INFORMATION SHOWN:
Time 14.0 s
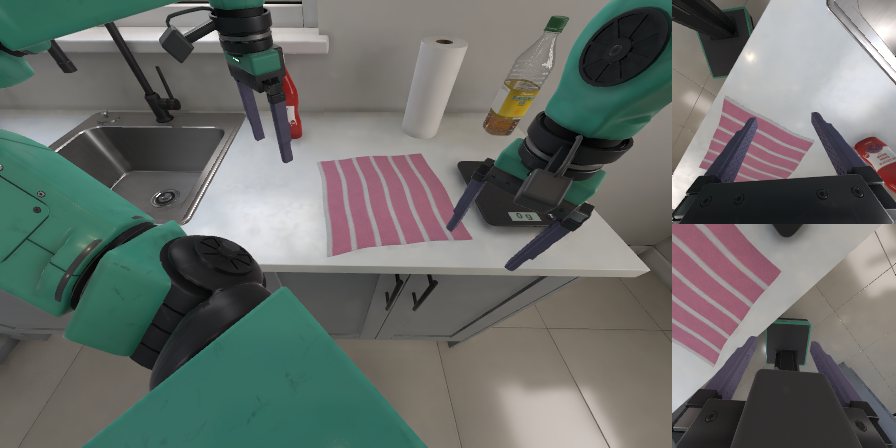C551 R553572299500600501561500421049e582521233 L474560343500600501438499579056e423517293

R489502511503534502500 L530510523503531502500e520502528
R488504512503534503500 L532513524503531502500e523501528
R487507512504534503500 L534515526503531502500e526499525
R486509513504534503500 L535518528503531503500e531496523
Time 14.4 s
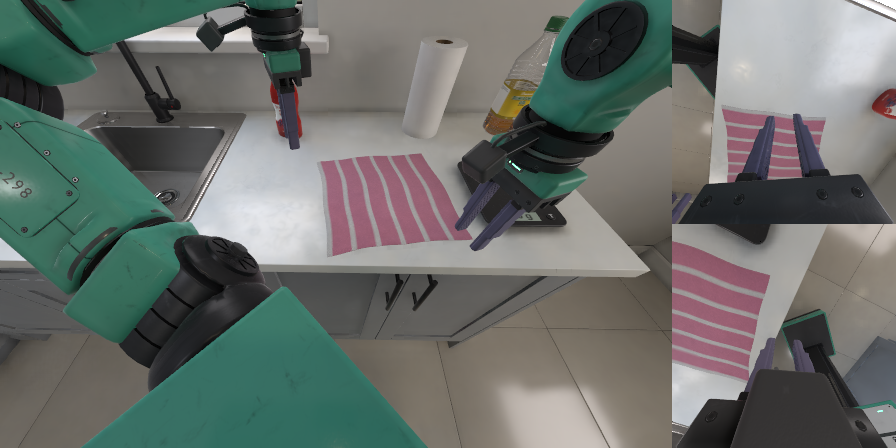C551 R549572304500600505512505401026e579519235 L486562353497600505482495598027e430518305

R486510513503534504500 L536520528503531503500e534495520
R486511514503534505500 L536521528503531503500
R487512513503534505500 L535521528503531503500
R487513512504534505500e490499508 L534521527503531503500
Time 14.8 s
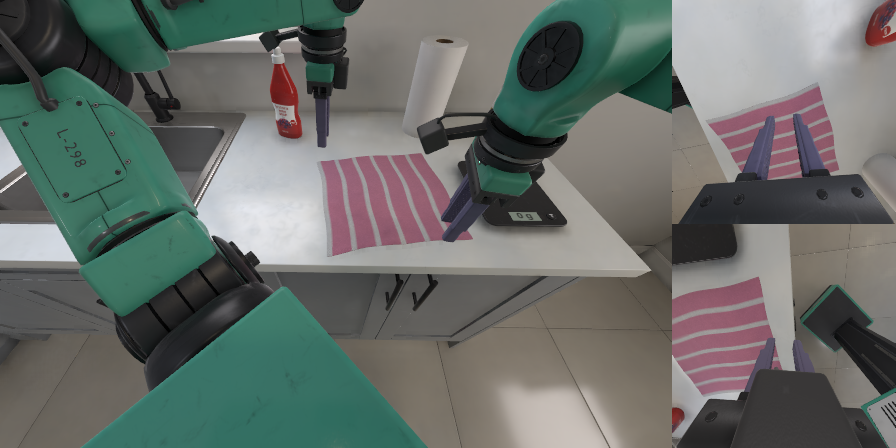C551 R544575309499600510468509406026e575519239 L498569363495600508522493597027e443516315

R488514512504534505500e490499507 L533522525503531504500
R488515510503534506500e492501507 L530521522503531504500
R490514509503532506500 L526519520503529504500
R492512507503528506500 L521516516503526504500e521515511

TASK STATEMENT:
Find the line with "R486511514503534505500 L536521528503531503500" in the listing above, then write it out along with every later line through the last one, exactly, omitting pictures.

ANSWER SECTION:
R486511514503534505500 L536521528503531503500
R487512513503534505500 L535521528503531503500
R487513512504534505500e490499508 L534521527503531503500
Time 14.8 s
C551 R544575309499600510468509406026e575519239 L498569363495600508522493597027e443516315

R488514512504534505500e490499507 L533522525503531504500
R488515510503534506500e492501507 L530521522503531504500
R490514509503532506500 L526519520503529504500
R492512507503528506500 L521516516503526504500e521515511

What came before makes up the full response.